In 2018, Paul Makin and his wife, Marion, acquired a radio broadcasting license for Port Douglas, Australia, and launched FAB FM. Makin served as the station's Program Manager and breakfast announcer. FAB FM provided service to the Douglas Shire until its transition to the community station Douglas FM in mid-2022. Following the transition, Makin and his wife continued their involvement as volunteers for two years, providing training and administrative support. He semi-retired from media work in 2024.

===Acting career===
Makin has appeared in a variety of feature films, plays, and television shows, including a role as a television host in episode 578 of the series Prisoner. In addition to his acting work, Makin has also been involved in the production and hosting of corporate presentations and television commercials. He is a regular MC for charitable events.

==Feature films==
- The Honourable Wally Norman: Playing the role of bookmaker Alan Unwin. Directed by Ted Emery and opened the 2003 Sydney Film Festival
- Street Hero: Playing the role of a car wash attendant. Directed by Michael Pattinson, Roadshow Films

==Television series==
- Crawford Productions Zoo Family, Playing the Role of Film Director. Director: Chris Snell
- Crawford Productions Special Squad, Playing the Role of a Drunken Journalist. Director: Howard Rubie
- Crawford Productions The Flying Doctors, Playing the Role of Rodeo Caller. Director: Pino Amenta
- Crawford Productions Special Squad, Playing the Role of Sex Shop Grafter.
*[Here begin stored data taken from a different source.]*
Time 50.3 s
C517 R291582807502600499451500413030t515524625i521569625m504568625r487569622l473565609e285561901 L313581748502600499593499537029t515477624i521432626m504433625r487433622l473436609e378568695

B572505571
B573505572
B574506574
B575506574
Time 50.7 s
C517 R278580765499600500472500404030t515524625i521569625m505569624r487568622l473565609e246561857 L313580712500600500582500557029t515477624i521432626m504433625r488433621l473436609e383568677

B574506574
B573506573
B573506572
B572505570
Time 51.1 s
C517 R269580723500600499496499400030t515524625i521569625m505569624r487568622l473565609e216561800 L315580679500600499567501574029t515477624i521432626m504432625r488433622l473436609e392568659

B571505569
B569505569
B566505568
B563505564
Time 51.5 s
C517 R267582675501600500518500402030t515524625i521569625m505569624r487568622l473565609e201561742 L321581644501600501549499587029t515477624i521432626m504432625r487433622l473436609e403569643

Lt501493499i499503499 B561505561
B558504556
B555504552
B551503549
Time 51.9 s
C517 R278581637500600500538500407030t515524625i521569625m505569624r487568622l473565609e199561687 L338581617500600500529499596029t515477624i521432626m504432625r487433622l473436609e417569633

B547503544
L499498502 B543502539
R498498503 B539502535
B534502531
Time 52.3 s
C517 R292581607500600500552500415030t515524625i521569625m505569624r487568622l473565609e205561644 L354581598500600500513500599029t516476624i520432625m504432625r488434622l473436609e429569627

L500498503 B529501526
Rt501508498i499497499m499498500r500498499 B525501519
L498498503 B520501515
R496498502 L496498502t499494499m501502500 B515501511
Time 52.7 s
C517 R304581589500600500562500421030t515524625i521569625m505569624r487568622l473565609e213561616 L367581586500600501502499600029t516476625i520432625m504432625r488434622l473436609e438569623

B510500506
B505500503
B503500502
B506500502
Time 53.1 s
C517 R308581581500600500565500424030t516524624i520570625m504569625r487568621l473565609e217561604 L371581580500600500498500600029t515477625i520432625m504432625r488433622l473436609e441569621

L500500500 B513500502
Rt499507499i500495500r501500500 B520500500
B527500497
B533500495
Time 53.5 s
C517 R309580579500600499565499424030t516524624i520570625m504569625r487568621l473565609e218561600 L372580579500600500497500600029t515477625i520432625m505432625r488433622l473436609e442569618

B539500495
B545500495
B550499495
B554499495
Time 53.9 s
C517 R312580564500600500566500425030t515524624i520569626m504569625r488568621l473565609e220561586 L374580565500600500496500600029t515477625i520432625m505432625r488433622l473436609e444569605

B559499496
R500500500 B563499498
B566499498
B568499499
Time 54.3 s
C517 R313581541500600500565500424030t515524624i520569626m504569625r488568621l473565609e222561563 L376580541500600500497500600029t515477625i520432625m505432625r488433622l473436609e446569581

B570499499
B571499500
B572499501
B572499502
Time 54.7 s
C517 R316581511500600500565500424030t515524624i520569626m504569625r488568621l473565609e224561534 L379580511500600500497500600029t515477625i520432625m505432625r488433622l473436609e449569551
Director: Arch Nicholson
- Crawford Productions Carson's Law, Playing the Role of Racehourse Trainer Mr Gilbertson. Director: Paul Moloney
- Crawford Productions Carson's Law, Playing the Role of Process Server. Director: Sean Nash
- Crawford Productions Cop Shop, Playing the Role of Real Estate Agent James Wilmott. Director: Robert Meillon
- Grundy Television Prisoner, Playing the Role of a Salesman. Director: Sean Nash
- Grundy Television Prisoner, Playing the Role of Talk Show Host Bob Michaels. Director: Kendal Flanigan

==Plays==
- WA Productions Mothers And Fathers, Playing the Role of a Policeman. Director: Barrie Barkla
- Space Theatre Adelaide Deadly Nightcap, Playing the Role of Geoffrey Curtis. Director: John Edmund
- Clink Theatre Port Douglas Priscilla The Musical, Playing the role of Bob the Mechanic. Director: Michael Kerr.